* [PATCH 1/3] nvme-fabrics: Introduce init command check for a queue that is not alive
2017-10-24 12:25 [PATCH 0/3] centralize transport not ready request check Sagi Grimberg
@ 2017-10-24 12:25 ` Sagi Grimberg
2017-10-24 12:25 ` [PATCH 2/3] nvme-fc: Check if queue is ready in queue_rq Sagi Grimberg
` (2 subsequent siblings)
3 siblings, 0 replies; 7+ messages in thread
From: Sagi Grimberg @ 2017-10-24 12:25 UTC (permalink / raw)
When the fabrics queue is not alive and fully functional, no
commands should be allowed to pass but connect (which moves
the queue to a fully functional state).

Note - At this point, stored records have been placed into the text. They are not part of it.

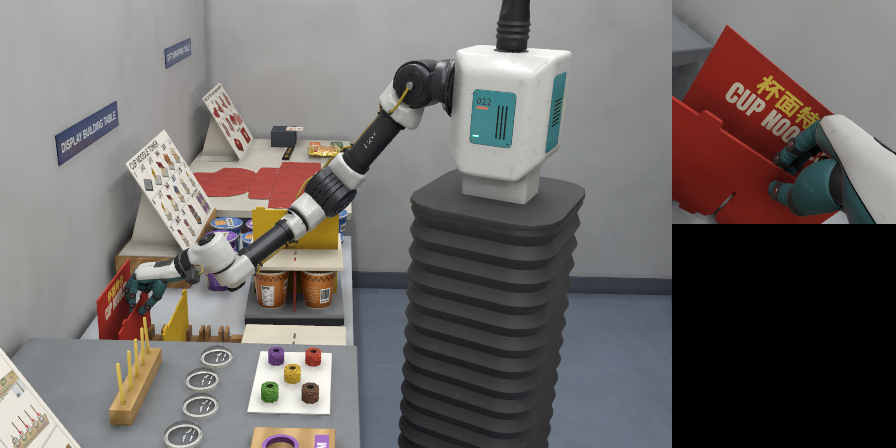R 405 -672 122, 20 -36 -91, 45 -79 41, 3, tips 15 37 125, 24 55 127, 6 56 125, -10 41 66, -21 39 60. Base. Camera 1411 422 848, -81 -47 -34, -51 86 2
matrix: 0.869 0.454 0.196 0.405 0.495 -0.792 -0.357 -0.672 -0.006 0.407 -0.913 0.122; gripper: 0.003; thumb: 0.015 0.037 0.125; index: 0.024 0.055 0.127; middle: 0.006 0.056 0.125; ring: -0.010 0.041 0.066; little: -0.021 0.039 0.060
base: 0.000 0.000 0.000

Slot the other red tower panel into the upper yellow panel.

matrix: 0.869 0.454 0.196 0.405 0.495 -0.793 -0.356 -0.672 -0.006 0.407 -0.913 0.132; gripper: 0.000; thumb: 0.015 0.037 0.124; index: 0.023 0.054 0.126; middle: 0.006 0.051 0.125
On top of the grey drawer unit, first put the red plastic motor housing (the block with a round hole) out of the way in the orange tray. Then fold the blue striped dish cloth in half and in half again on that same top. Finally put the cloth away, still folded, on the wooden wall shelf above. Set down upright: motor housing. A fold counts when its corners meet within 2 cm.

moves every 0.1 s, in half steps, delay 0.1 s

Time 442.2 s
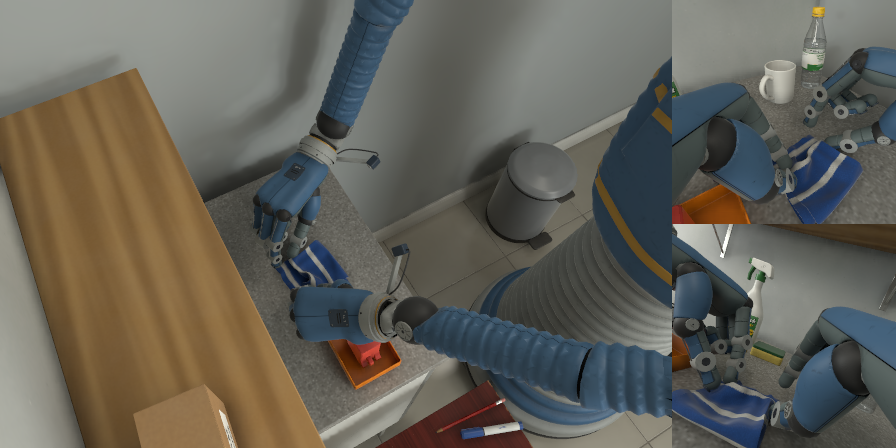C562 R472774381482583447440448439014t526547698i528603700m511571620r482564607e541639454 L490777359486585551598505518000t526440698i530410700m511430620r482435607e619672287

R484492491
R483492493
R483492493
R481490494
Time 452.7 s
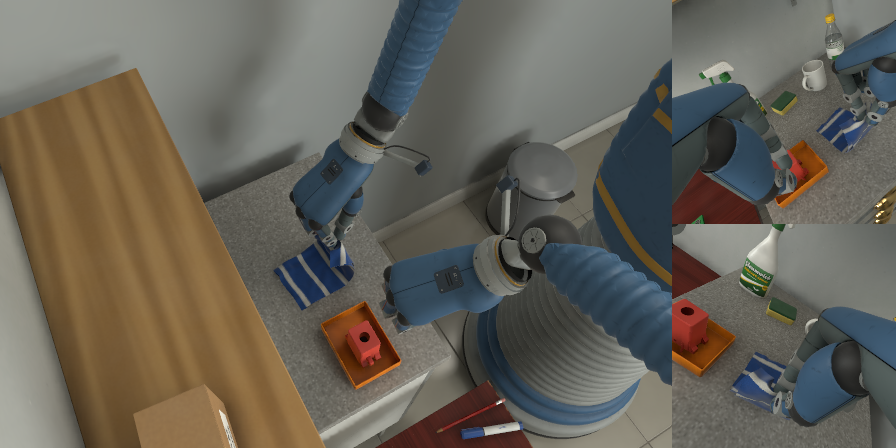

Any other command
should be failed, with either temporary status BLK_STS_RESOUCE
or permanent status BLK_STS_IOERR.
This is shared across all fabrics, hence move the check to
fabrics helper.
Signed-off-by: Sagi Grimberg <sagi at grimberg.me>
---
drivers/nvme/host/fabrics.h | 30 ++++++++++++++++++++++++++++++
drivers/nvme/host/rdma.c | 29 ++++++-----------------------
2 files changed, 36 insertions(+), 23 deletions(-)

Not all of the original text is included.